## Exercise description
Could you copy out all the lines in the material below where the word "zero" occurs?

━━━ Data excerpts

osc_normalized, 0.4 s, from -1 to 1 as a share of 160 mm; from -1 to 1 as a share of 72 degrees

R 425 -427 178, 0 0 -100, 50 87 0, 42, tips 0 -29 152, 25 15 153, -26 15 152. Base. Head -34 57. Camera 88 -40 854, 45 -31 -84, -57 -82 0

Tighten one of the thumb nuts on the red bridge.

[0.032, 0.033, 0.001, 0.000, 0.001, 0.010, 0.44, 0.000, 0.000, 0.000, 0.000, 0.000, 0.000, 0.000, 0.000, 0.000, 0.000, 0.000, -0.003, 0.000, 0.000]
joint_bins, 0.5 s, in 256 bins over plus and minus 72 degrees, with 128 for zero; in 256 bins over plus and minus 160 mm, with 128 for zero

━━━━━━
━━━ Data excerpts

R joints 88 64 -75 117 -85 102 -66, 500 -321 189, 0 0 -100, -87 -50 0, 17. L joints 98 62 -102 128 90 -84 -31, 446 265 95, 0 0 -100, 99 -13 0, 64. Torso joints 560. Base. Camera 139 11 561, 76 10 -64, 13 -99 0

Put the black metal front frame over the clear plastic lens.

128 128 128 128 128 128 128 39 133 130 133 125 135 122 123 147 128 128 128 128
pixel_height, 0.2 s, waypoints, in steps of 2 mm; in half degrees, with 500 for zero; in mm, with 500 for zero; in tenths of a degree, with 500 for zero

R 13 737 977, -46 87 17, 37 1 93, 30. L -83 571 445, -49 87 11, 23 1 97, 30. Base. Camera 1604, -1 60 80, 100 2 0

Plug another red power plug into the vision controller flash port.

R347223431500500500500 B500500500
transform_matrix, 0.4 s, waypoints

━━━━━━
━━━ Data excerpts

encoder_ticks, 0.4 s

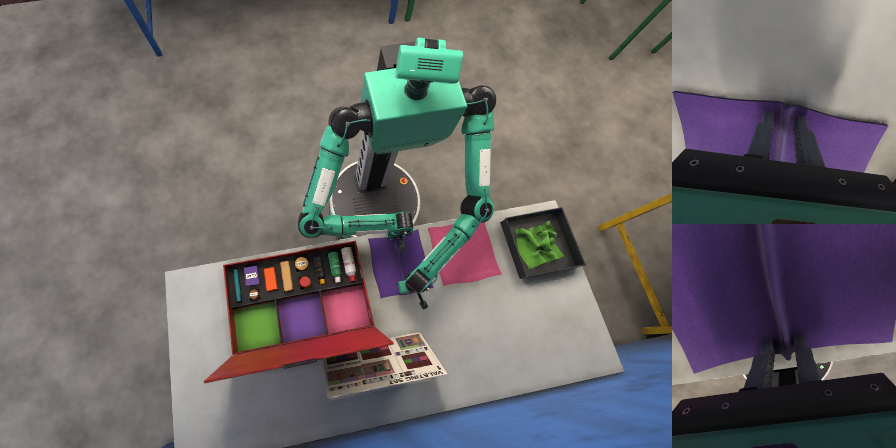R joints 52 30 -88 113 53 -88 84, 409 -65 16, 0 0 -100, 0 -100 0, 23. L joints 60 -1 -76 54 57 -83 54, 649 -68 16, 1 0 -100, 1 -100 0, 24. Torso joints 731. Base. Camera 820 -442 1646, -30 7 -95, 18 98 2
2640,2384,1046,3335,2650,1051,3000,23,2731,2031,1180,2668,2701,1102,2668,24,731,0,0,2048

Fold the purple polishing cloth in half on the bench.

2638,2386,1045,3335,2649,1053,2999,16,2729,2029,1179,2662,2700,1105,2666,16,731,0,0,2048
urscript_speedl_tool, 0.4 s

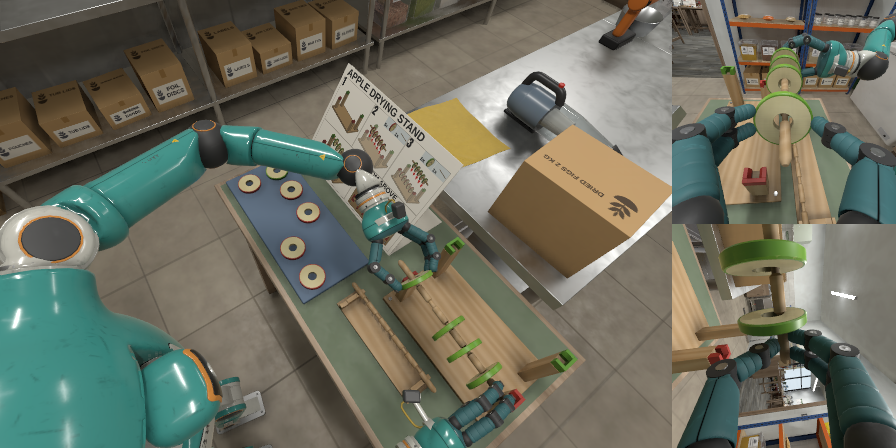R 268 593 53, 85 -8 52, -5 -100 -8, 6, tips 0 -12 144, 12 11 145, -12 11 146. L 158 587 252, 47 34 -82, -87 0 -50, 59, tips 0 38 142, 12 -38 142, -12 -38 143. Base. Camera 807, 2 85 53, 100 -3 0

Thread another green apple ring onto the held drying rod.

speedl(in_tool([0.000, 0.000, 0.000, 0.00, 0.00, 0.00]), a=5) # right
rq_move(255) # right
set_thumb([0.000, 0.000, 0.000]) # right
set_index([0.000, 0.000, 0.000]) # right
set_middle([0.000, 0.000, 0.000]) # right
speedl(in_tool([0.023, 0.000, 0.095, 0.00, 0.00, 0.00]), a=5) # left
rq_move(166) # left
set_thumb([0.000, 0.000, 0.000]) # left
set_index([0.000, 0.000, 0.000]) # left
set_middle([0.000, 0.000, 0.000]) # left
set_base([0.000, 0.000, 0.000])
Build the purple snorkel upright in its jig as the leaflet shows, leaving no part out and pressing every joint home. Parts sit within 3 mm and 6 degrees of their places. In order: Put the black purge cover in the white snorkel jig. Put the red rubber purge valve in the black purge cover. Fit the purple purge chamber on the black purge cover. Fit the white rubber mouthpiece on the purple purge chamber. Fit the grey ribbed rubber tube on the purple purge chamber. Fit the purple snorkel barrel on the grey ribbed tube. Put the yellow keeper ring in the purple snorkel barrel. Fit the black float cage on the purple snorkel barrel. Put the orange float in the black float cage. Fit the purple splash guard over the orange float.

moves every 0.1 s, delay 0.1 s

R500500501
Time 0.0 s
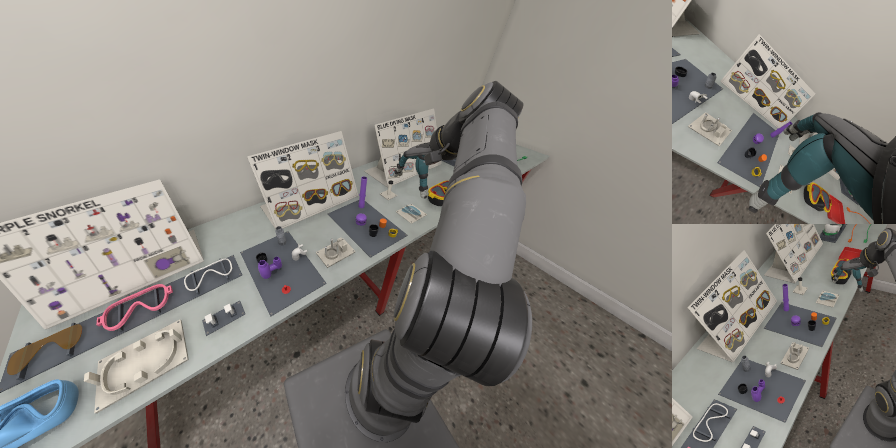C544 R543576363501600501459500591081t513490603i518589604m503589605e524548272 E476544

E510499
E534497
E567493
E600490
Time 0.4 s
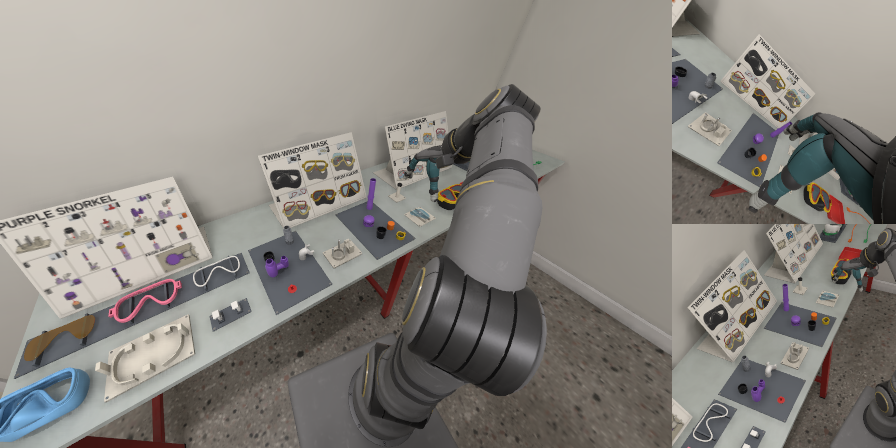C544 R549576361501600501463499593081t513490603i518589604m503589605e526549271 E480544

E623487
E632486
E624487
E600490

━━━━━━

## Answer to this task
joint_bins, 0.5 s, in 256 bins over plus and minus 72 degrees, with 128 for zero; in 256 bins over plus and minus 160 mm, with 128 for zero
pixel_height, 0.2 s, waypoints, in steps of 2 mm; in half degrees, with 500 for zero; in mm, with 500 for zero; in tenths of a degree, with 500 for zero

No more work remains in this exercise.